October 9, 2013
Article Questions Long-Term Benefit of Prescription
New Haven, CT—Do the short-term savings provided by prescription drug “coupons” come at the cost of higher long-term expenses for patients and the overall healthcare system?
That is the question raised by a new Perspective article in the New England Journal of Medicine.
The article by Joseph S. Ross, MD, of the Yale University School of Medicine and the Center for Outcomes Research and Evaluation, Yale–New Haven, CT, Hospital, and Aaron S. Kesselheim, MD, JD, MPH, of the Brigham and Women’s Hospital, and Harvard Medical School, both in Boston, also offers some interesting data about the pharmaceutical industry-provided perks.
Ross and Kesselheim write that, to conduct their analysis, they manually abstracted information on each coupon advertised in March 2013 at a large Internet drug-coupon repository.
Identifying 374 brand-name, prescription-only drugs for treating a variety of clinical conditions, they point out that 62% of coupons “were for brand-name medications for which lower-cost therapeutic alternatives were available”—whether a generic version or a therapeutic equivalent.

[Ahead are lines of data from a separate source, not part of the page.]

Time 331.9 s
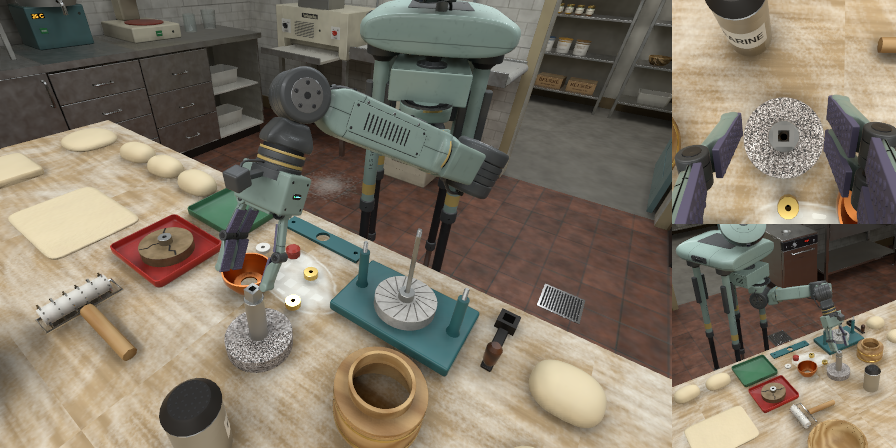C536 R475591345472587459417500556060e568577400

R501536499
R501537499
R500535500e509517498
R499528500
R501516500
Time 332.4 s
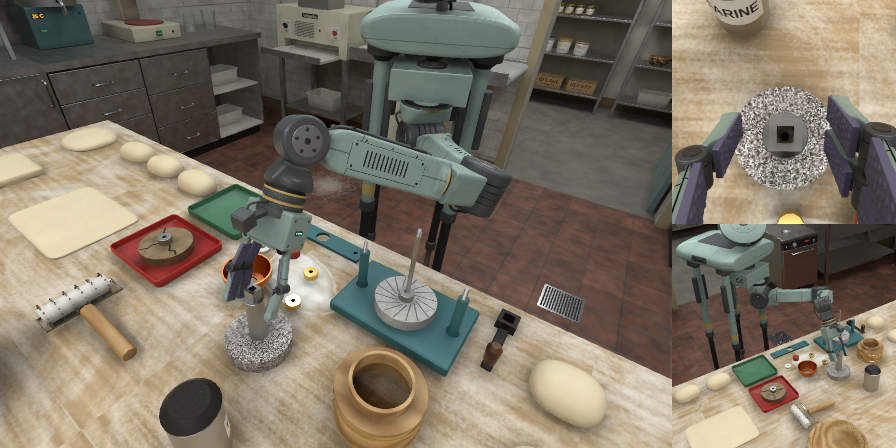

In addition, the authors note, more than 75% of the drugs they identified were for chronic conditions and would be expected to be used for 6 months or longer. The median monthly manufacturer subsidy was $60, with the amount ranging from $5 to $5,000, they add.
The Perspective article cites an IMS Health report stating that coupons were available for nearly 400 brand-name pharmaceutical products in 2011, with drug-coupon use increasing by more than 50% in the previous year alone. That report estimates that coupons were still used for less than 5% of brand-name prescriptions dispensed in the U.S., but other analysts have suggested that coupons were used for about 100 million dispensed prescriptions in 2010, or about 11% of brand-name drugs, according to the article.
Although the manufacturer coupons are designed to keep out-of-pocket costs for patients the same as if a generic drug had been purchased, the discounts usually have time limits, so patients eventually are hit with higher costs, Ross and Kesselheim point out.
“Once a coupon program ends, patients with chronic diseases face copayments for these brand-name medications that are higher than those for generic alternatives,” they write. “By that point, however, patients may have developed loyalty to the particular brand or may be skeptical about switching away from a medication that they perceive as effective—or they may not even be aware of alternative therapies.”
The authors argue that drug coupons “undermine the tiered-formulary system that commercial insurers have implemented to limit prescription-drug spending” and raise unresolved legal issues about whether they subvert the cost-sharing arrangements established in health insurance contracts.
“Everyone likes to save money, and coupons for essential therapies may be helpful for certain patients, particularly those with life-threatening conditions for which there are not reasonable generic substitutes,” the authors conclude. “However, the majority of drug coupons are for therapies for which lower-cost and potentially equally effective alternatives exist.”